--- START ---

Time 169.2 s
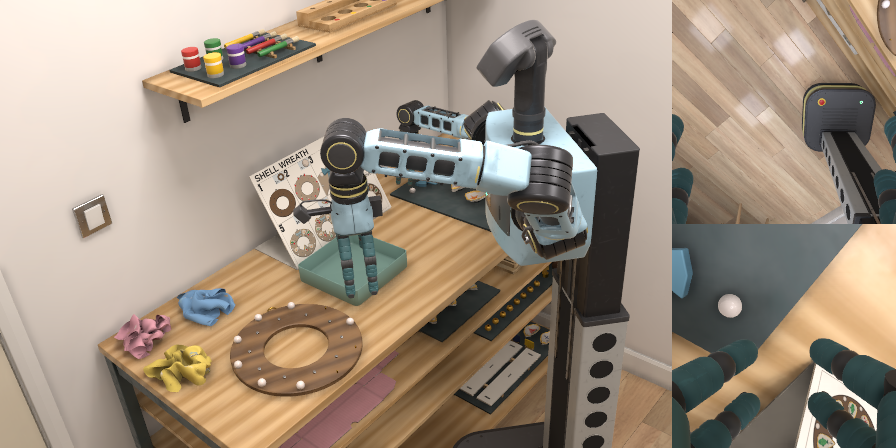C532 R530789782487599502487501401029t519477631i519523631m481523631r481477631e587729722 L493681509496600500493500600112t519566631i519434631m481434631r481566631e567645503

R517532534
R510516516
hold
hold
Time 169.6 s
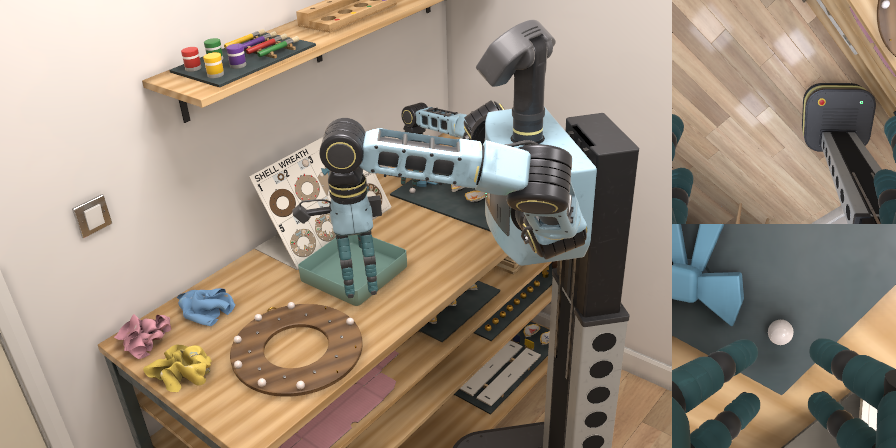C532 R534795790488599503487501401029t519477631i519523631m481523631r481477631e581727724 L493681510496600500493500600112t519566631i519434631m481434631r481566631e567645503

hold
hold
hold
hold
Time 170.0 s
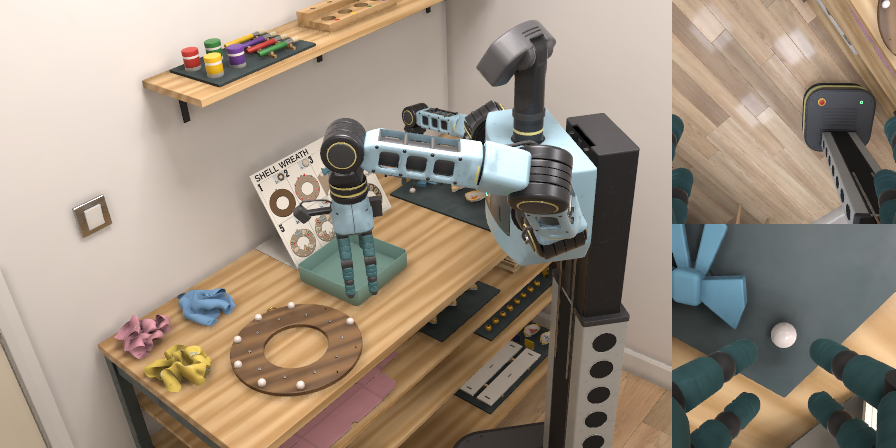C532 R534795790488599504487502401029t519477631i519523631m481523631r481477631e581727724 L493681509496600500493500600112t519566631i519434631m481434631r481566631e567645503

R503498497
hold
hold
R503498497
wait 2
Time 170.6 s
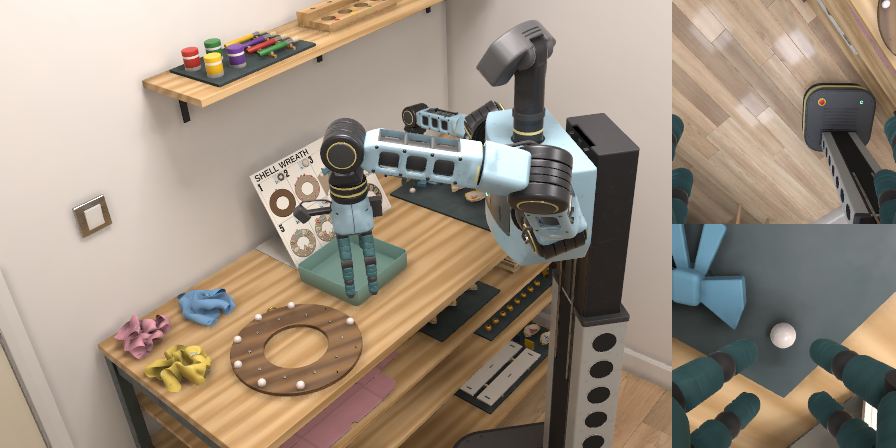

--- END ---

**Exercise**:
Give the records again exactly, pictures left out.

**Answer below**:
Time 169.2 s
C532 R530789782487599502487501401029t519477631i519523631m481523631r481477631e587729722 L493681509496600500493500600112t519566631i519434631m481434631r481566631e567645503

R517532534
R510516516
hold
hold
Time 169.6 s
C532 R534795790488599503487501401029t519477631i519523631m481523631r481477631e581727724 L493681510496600500493500600112t519566631i519434631m481434631r481566631e567645503

hold
hold
hold
hold
Time 170.0 s
C532 R534795790488599504487502401029t519477631i519523631m481523631r481477631e581727724 L493681509496600500493500600112t519566631i519434631m481434631r481566631e567645503

R503498497
hold
hold
R503498497
wait 2
Time 170.6 s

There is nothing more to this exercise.